Statistical analysis

Statistical Analysis System (SAS) software was used (SAS Institute Inc. Cary, North Carolina, SAS 9.2). Initially, two different analyses were performed for each outcome variable: A “between-person” analysis and a “within-person analysis”. The “between-person” analysis addressed the question of whether patients who had higher vitamin D tended to have lower disease activity (or other outcomes). To perform this analysis we assessed the association between patient-specific average vitamin D levels, and patient-specific average disease activity levels. The “within person” analysis addressed the question of whether patients tended to have less disease activity when they had higher vitamin D levels. To perform this analysis we create two new variables: 1) the difference between a patient’s observed vitamin D at each visit and that patient’s average vitamin D, and 2) the difference between a patient’s observed level of disease activity at each visit and that patient’s average level of disease activity. Then we assessed the association between those two variables using a longitudinal regression model. If the results of both the “between-person” and “within-person” analyses were consistent, we summarized the results with a single longitudinal regression model of disease activity regressed on vitamin D which draws from both types of relationships.

For each analysis, we fit two models: 1) a model that assumed a linear relationship between vitamin D and disease activity (“one-slope model”), and a model that allowed for the linear relationship between vitamin D and disease activity to change after vitamin D reached 40 mg/nL (two slope models). These models were based on exploratory analyses that suggested that the relationship between some variables and vitamin D changed at that point. In all models we controlled for race, age, age squared, sex, use of prednisone, use of hydroxychloroquine and date. Correlations between multiple observations from the same patients were modeled using mixed effects models with random intercepts and an auto-regressive correlation structure for the residuals. Dependent variables considered included PGA, SELENA-SLEDAI, complement C3, complement C4, anti-dsDNA, hs-CRP, and log-transformed urine protein/creatinine ratio. We also fit models with binary dependent variables (e.g. PGA≥1) to determine the association between vitamin D levels and the odds of high disease activity.

Results

Demographic and other baseline variables

From May 2009 to October 2011. 1006 SLE patients in the cohort contributed 5935 visits with serum 25-hydroxyvitamin D measurements. They were 91% female with mean age 49.6 (SD = 13.2). 54% were Caucasian, 37% African-American and 8% other ethnicities. 110 (11%) contributed 1 visit, 313 (31%) had 2–5 visits, 517 (51%) had 6–9 visits, and 65 (6%) had 10–16 visits.

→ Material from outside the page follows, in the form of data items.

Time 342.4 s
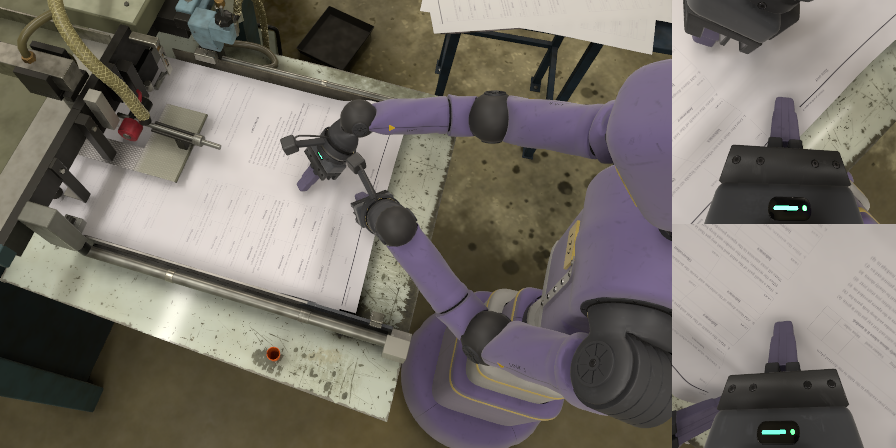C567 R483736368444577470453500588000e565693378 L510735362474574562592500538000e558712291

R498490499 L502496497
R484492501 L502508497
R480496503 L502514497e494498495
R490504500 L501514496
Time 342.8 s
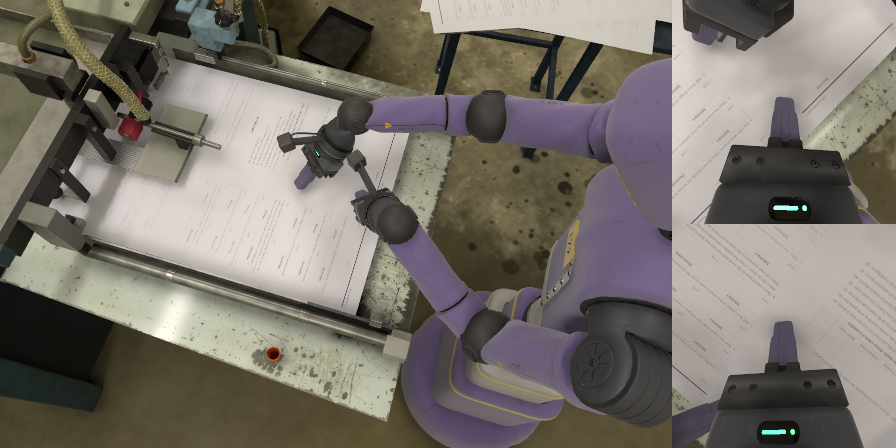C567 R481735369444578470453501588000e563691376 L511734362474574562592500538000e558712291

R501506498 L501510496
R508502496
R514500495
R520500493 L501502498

At the first visit when vitamin D was measured (prior to supplementation), seven hundred and sixty three patients (76%) had levels of 25-hydroxy vitamin D below 40 ng/mL (insufficient) (Table 3). This percentage was significantly higher among African-Americans (85%, p<.0001) and among those aged 30–50 (79%, p=.0070).

Table 3.

Mean 25-Hydroxy Vitamin D and Proportion with low 25-Hydroxy Vitamin D at the First Assessment, by Demographic Characteristics.

Characteristic Mean (SD)
Vitamin D		 P-value Number (%) with
Vitamin D below
40 ng/mL		 P-value
Overall 29.8 (14.8) 763 (76%)
Sex
Female (n=920) 29.7 (15.0) 0.50 698 (76%) 0.95
Male (n=86) 30.8 (13.2) 65 (76%)
Race
White (n=545) 33.2 (13.7) <0.0001 382 (70%) <0.0001
Black (n=377) 24.4 (14.5) 321 (85%)
Other (n=84) 32.1 (16.3) 60 (71%)
Age Group
<30 (n=157) 31.1 (16.1) 0.0042 109 (69%)
30–44 (n=349) 28.4 (14.8) 273 (78%) 0.0070
45–49 (n=364) 29.2 (14.1) 289 (79%)
60+ (n=136) 33.5 (14.6) 92 (68%)
Open in a new tab

Changes associated with increases in vitamin D (Table 4)

Table 4.

Effect of Change in 25 Hydroxy Vitamin D on SLE Disease Activity (Longitudinal Regression Models with One or Two-Slopes).

Disease Measure One-slope Model Model allowing slope to differ before and after 40 ng/mL
Slope1
(95% CI)		 P-value Slope1 over range
of 0–40 ng/mL
(95% CI)		 P-value Slope1 over range
of 40+ ng/mL
(95% CI)		 P-value
Physician Global Assessment −0.01 (−0.03, 0.01) 0.21 −0.04 (−0.08, −0.01) 0.026 0.01 (−0.02, 0.04) 0.50
SLEDAI-SLEDAI −0.02 (−0.11, 0.07) 0.65 −0.22 (−0.41, −0.02) 0.032 0.12 (−0.01, 0.24) 0.065
Log Urine Protein/Creatinine −0.02 (−0.03, −0.01) <0.0001 −0.03 (−0.05, −0.02) 0.0004 −0.01 (−0.01, 0.00) 0.24
Log HSCRP −0.02 (−0.09, 0.06) 0.64 −0.06 (−0.20, 0.09) 0.45 0.02 (−0.12, 0.15) 0.82
Log Anti-dsDNA 0.01 (−0.03, 0.04) 0.78 0.04 (−0.04, 0.11) 0.32 −0.02 (−0.07, 0.04) 0.55
Open in a new tab
1

Slopes are interpretable as difference in mean level of disease per 20ng/mL increase in vitamin D.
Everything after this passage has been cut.